I'm not sure how teachers see children more than their parents magdalene? I'm with my class for 25 hours a week I'm with my family much more than that ...

magdalene · 22/02/2011 19:36

Well, children are at school 32 hours a week and when they come home they have 2 hours before they go to bed. Most of the time they're at home they are asleep!! Do you not think the days are far too long for both the children and teachers?

mrz · 22/02/2011 19:44

magdalene judging by the complaints on MN when school is closed for training or snow etc or doesn't provide before and after school care you in a minority.

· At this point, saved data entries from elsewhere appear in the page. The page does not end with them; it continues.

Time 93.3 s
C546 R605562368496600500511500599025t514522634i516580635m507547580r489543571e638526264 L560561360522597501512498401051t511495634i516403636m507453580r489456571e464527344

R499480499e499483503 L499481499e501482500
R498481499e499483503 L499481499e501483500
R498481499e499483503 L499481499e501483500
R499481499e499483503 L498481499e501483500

Personally I think it can be a long day for some children. Others will have spent long hours in childcare from a very young age (we have nursery aged children who are dropped off at day nurseries at 8am brought to school nursery at 8.45 by the staff go back to the day nursery at the end of the session and are picked up at 6pm by parents).
My day is much longer than the children's day and even then there isn't enough time for everything.

magdalene · 22/02/2011 19:51

But mrz schools shouldn't be used as 'free childcare'. If it is snowing and school is closed, I think it's a great excuse to have a fun day! My Year one DD still gets very tired (in reception she was so exhausted I got quite concerned) so she doesn't do any after school clubs. I send my child to school to be educated but it seems schools have had to take on the role of the parent. Teachers are now seen as social workers, nutrition experts, educators etc. I really enjoy spending time with my girl and I enjoy the holidays when we can relax. When I took her back to school after the christmas hols, I did feel sad.

mrz · 22/02/2011 20:04

No they shouldn't but that is the message parents have been receiving and yes I spend as much time on social care as I do teaching.

magdalene · 22/02/2011 20:13

Do you feel resentful at all mrz? I mean all that hard wok (degree and then PGCE) and to end up doing a job that two or three people could do. The workload must be massive. No wonder there is such a burnout rate amongst teachers.